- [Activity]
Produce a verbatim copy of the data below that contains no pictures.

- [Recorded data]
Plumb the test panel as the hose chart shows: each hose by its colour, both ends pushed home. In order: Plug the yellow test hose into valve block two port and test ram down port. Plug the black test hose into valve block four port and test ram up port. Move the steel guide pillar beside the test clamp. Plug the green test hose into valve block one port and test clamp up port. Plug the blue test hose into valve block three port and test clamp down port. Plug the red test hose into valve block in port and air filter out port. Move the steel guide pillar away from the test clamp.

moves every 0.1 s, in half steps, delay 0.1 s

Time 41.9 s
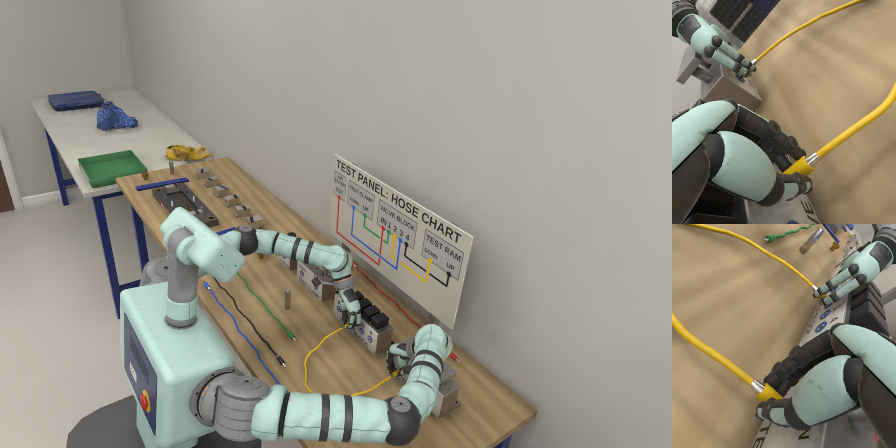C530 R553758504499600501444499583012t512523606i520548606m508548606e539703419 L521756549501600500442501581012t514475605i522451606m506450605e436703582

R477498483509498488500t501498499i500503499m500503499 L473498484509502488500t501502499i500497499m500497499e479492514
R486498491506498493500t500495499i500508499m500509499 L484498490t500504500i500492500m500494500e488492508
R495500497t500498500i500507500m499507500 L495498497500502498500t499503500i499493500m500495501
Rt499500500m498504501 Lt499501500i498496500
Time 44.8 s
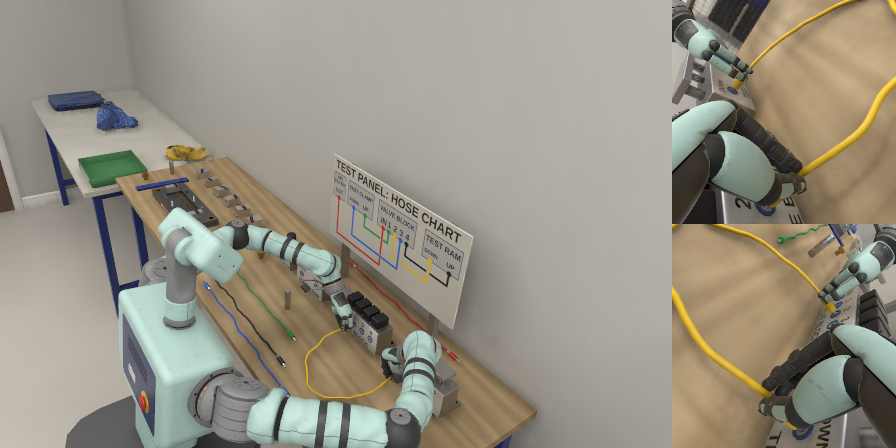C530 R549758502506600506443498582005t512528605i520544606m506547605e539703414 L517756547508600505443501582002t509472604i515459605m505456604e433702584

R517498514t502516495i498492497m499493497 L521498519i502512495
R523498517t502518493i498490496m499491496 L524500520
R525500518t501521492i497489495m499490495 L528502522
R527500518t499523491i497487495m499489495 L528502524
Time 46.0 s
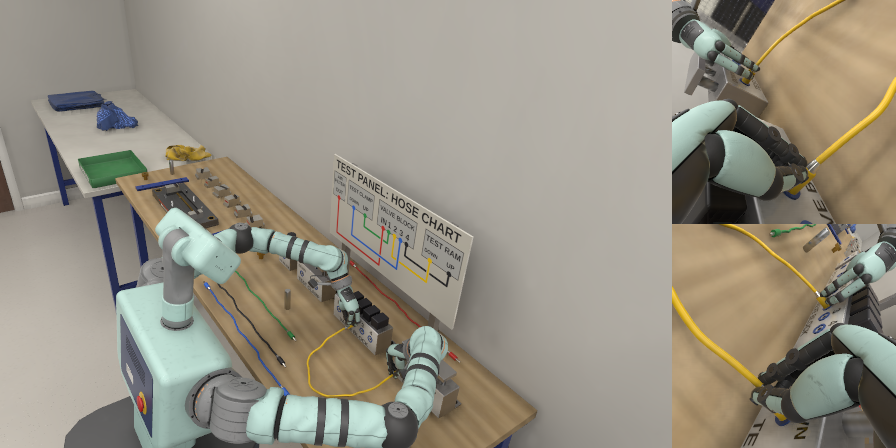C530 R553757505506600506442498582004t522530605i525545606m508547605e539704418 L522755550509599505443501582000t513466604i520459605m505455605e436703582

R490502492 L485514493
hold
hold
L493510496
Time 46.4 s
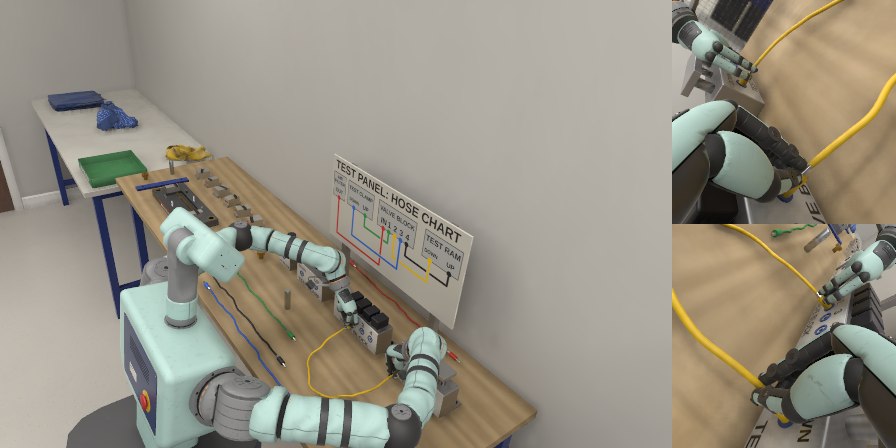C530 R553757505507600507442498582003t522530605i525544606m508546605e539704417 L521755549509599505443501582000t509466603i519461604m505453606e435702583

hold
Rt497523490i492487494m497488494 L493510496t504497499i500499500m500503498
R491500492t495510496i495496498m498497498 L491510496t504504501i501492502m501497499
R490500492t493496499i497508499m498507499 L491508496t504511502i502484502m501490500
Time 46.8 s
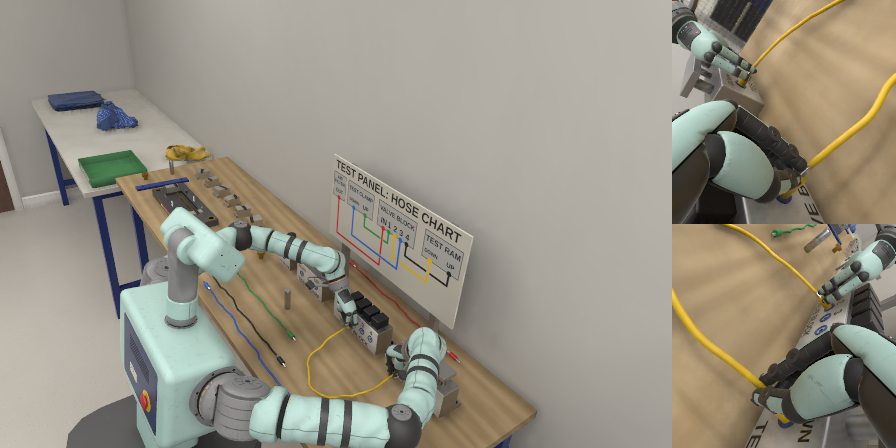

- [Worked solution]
Plumb the test panel as the hose chart shows: each hose by its colour, both ends pushed home. In order: Plug the yellow test hose into valve block two port and test ram down port. Plug the black test hose into valve block four port and test ram up port. Move the steel guide pillar beside the test clamp. Plug the green test hose into valve block one port and test clamp up port. Plug the blue test hose into valve block three port and test clamp down port. Plug the red test hose into valve block in port and air filter out port. Move the steel guide pillar away from the test clamp.

moves every 0.1 s, in half steps, delay 0.1 s

Time 41.9 s
C530 R553758504499600501444499583012t512523606i520548606m508548606e539703419 L521756549501600500442501581012t514475605i522451606m506450605e436703582

R477498483509498488500t501498499i500503499m500503499 L473498484509502488500t501502499i500497499m500497499e479492514
R486498491506498493500t500495499i500508499m500509499 L484498490t500504500i500492500m500494500e488492508
R495500497t500498500i500507500m499507500 L495498497500502498500t499503500i499493500m500495501
Rt499500500m498504501 Lt499501500i498496500
Time 44.8 s
C530 R549758502506600506443498582005t512528605i520544606m506547605e539703414 L517756547508600505443501582002t509472604i515459605m505456604e433702584

R517498514t502516495i498492497m499493497 L521498519i502512495
R523498517t502518493i498490496m499491496 L524500520
R525500518t501521492i497489495m499490495 L528502522
R527500518t499523491i497487495m499489495 L528502524
Time 46.0 s
C530 R553757505506600506442498582004t522530605i525545606m508547605e539704418 L522755550509599505443501582000t513466604i520459605m505455605e436703582

R490502492 L485514493
hold
hold
L493510496
Time 46.4 s
C530 R553757505507600507442498582003t522530605i525544606m508546605e539704417 L521755549509599505443501582000t509466603i519461604m505453606e435702583

hold
Rt497523490i492487494m497488494 L493510496t504497499i500499500m500503498
R491500492t495510496i495496498m498497498 L491510496t504504501i501492502m501497499
R490500492t493496499i497508499m498507499 L491508496t504511502i502484502m501490500
Time 46.8 s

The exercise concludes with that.